Below, the railway tracks. A man manages a quiet stroll along a major road on the 30th May 1983. (All these pictures were taken in April or May of that year.). The rail track running below the bridge is part of the West London Extention Railway which was built on the filled-in canal.

 

 

That office block ahead is called Ashfield House. Selwyn took a great interest in it.

As you get closer to it you can see it is separated from the main road by more rail tracks, which run by the rear of the building.

 

 

The tracks can barely be seen by motorists.

 

 

In the distance you can see the roof of the Earls Court Exhibition Centre, a massive presence on the skyline in west London. Oddly you don’t always see it from ground level as this picture showing the other side of Ashfield House demonstrates.

 

Selwyn examined the building from several angles.

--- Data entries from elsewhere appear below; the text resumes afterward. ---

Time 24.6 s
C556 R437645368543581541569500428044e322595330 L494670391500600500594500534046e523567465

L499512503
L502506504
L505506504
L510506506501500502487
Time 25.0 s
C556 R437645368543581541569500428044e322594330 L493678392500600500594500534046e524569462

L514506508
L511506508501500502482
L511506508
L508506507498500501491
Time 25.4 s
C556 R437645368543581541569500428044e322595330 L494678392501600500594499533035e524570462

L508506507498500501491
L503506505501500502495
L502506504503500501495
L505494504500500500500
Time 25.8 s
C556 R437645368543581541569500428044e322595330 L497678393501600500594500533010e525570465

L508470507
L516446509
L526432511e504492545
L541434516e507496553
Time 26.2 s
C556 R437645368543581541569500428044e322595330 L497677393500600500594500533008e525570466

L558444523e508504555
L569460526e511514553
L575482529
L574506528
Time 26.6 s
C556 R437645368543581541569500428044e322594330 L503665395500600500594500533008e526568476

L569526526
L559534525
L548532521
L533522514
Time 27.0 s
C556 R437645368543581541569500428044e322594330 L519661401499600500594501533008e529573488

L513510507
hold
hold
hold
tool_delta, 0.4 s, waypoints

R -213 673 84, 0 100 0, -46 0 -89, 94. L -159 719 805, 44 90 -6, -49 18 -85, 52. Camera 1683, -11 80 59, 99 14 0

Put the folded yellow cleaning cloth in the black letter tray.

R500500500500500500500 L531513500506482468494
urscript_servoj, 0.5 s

Looking west, with an approaching tube train.

 

And east, with the same train passing him.

 

This is part of the District Line heading towards Earls Court. You see ahead of the train the tangle of tracks, bridges, a gantry and railway buildings as these tracks move alongside the north-south route.

 

 

Here, Selwyn changes his vantage point, looking south west. You can see the cluster of rail-related huts and small buildings.

 

 

He then, for some obscure purpose, took a look directly below him.

 

 

It doesn’t tell us a lot but it shows the level of his interest. Remember, in the day before digital photography you had to set up the shot, take the picture and wait for the result. The amateur photographer would have to hope for the best. That may be why Selwyn took so many pictures. Or he might just have been a little obsessive, for which we can be grateful, thirty years or so later. London wasn’t quite so tidy in the 80s, and there were still plenty of spaces in the city to capture the attention of urban wanderers whose interest lay in industrial locations and the hidden parts of the city.

 

 

This picture shows underground tracks meeting the main line which is just beyond a small fence. On the left you can see the rear of St Cuthbert’s Church (the roof and spire are a little hard to make out in this picture ). On the right of the picture is that other prominent landmark of west London, the distinctive but somehow obscure Empress State Building. You can see the church spire clearer in the view below, looking straight down the line showing the wide space between the tracks and the various buildings at the rear of Philbeach Gardens. More of the canal next week but it was in some sections pretty wide.

 

 

Just beyond the track is a road which runs behind the church. If you look back at the post about the church you will find a 19th century picture of the church hall. Here it is in Selwyn’s time.

 

 

Now back to his view from the bridge. Or was he closer? Had he found his way to a better vantage point using his skills as a surveyor and/or an urban explorer?

 

This post has really been a prelude to next week’s, which also continues a series. When I scan pictures for a possible use on the blog I don’t always know at the start of the process what stories are going to emerge from the images. Maybe Selwyn worked the same way.

Postscript

This post moved back and forth across the border with Hammersmith and Fulham, an interzone which was one of Selwyn’s favourite haunts. He moved from the very north of Kensington to the river edge of Chelsea as we have seen in several posts. Next week’s post is almost entirely inside the boundary of Kensington and Chelsea. So here is a Hammersmith bonus for you.

 

Where West Cromwell Road met North End Road was this pub, called the Three Kings, next to West Kensington tube station. It’s now called the Famous 3 Kings but for a short period from 1975-1980 it was the Nashville Room (or Rooms?), a music venue, and that is what I thought when I saw the picture. A few of you may have seen some famous bands there. On an obscure personal note I was once told that a doppelganger of mine sold newspapers and magazines at a stall in the station. I never went there to find out.